Es liegt auch nahe, von den Bräuchen dieser Zeit zu berichten, die viele Aspekte des Trauerns umfassen, oder von den Unglücken, die während der Omer-Zeit über das jüdische Volk kamen: seien es die toten Schüler von Rabbi Akiwa, die Ausschreitungen während der Zeit der Kreuzzüge (1096–1099), der Aufstand im Warschauer Ghetto und dessen Niederschlagung. Im Laufe der Zeit sind Bedeutungsebenen hinzugekommen, aber die Omer-Zeit hat ihren Ursprung in der Tora.
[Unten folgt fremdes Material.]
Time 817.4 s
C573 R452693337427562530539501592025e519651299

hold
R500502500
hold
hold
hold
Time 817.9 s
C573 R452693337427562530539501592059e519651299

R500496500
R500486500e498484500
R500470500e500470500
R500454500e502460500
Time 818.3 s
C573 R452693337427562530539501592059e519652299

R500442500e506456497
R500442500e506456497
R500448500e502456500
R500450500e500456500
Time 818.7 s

Alle Feiertage und Festzeiten begegnen uns in der Tora zweimal (etwa im 3. Buch Mose 23 und im 4. Buch 28–29). Doch die Omer-Zeit wird nur einmal genannt. Im 3. Buch Mose 23, 11–16 wird geboten, das »Omer vor Haschem zu schwingen«. Es heißt: »Und ihr sollt zählen vom Tage nach der Feier (gemeint ist Pessach) an, von dem Tage, da ihr dargebracht habt die Omer-Schwingung (Speiseopfer) sieben volle Wochen. Bis zum anderen Tag nach der siebenten Woche sollt ihr 50 Tage zählen, dann sollt ihr Haschem ein neues Speiseopfer darbringen.«
HOHLMASS
Im Tempel brachte man folgerichtig am 16. Nissan ein Omer Gerste – »Omer« steht hier für ein Hohlmaß und entspricht etwa 3,6 Liter – als Opfer dar, zählte die vorgeschriebenen Tage ab und brachte dann zu Schawuot ein weiteres Opfer. Man zählt also eigentlich die Tage vom Omer an ab. Heute, da der Tempel längst zerstört ist, kann man dieses Opfer natürlich nicht mehr bringen, und dennoch wird an der Zählung festgehalten.
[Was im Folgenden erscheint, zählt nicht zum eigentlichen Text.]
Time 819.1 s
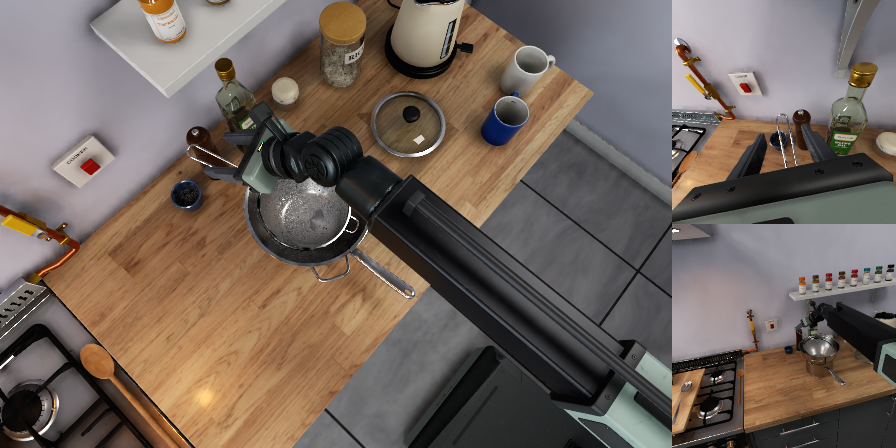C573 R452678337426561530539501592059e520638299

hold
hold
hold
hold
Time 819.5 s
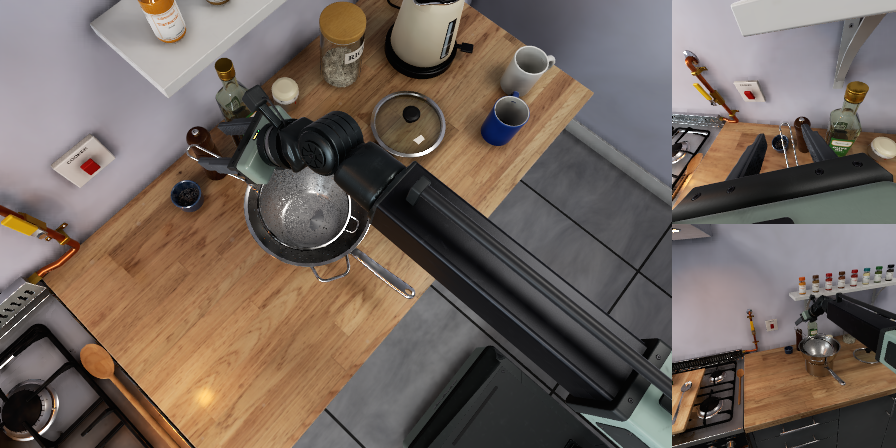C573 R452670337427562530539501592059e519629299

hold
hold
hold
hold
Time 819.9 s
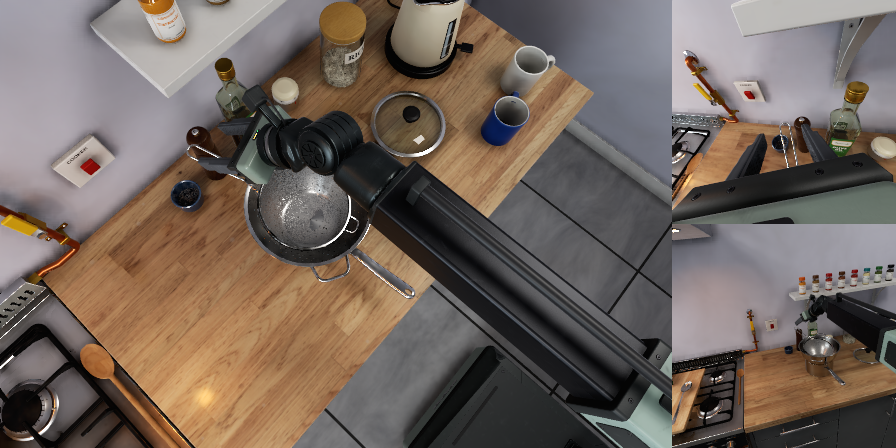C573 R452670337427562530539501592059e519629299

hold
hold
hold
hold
Maimonides, der Rambam (1135–1204), schreibt in seinen Hilchot Tamidin uMussafin (7,22), man könne davon ausgehen, dass die Mizwa, Omer zu zählen, direkt aus der Tora stamme. Der Autor des Schulchan Aruch, Rabbiner Josef Karo (1488–1575) hingegen hält das Omer-Zählen nur dann für eine Mizwa aus der Tora (Orach Chajim 489), wenn man auch das Omer-Opfer bringen kann. Heute sei die Omer-Zählung eine rabbinische Verordnung, die weiterhin an das vorgeschriebene Opfer im Tempel erinnert.
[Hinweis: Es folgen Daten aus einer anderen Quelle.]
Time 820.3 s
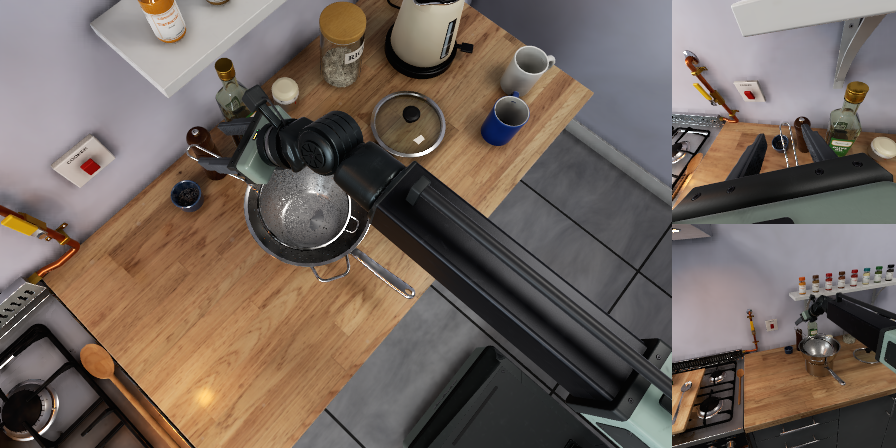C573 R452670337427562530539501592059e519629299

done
So ist es nun üblich, nach dem Ma’ariw, dem Abendgebet, Omer zu zählen. Nach einem Segensspruch, einer Bracha, spricht man den Satz: »Heute ist der soundsovielte Tag seit dem Omer«. Ab dem siebenten Tag wird auch die Zahl der Woche hinzugefügt, etwa: »Heute sind es sieben Tage, welche eine Woche sind, seit dem Omer.«
Hier wird es noch einmal interessant. Weil der jüdische Tag am Abend beginnt, liegt es nahe, sofort, wenn er gerade begonnen hat, mit der Zählung des neuen Tages zu starten. Aber man könnte wohl auch zu jeder anderen Tageszeit zählen. Doch nein! Der Talmud (Menachot 66a) weist darauf hin, dass es im Text der Tora ausdrücklich heißt, es müssten »volle« Wochen gezählt werden, und das könnte nur dann erreicht werden, wenn man »volle« Tage zähle.
Um dies zu erreichen, muss man also direkt am Abend beginnen, damit die Tage tatsächlich »vollständig« sind – volle Tage, deren viele Bedeutungsebenen erst später hinzukamen und weiter hinzukommen werden.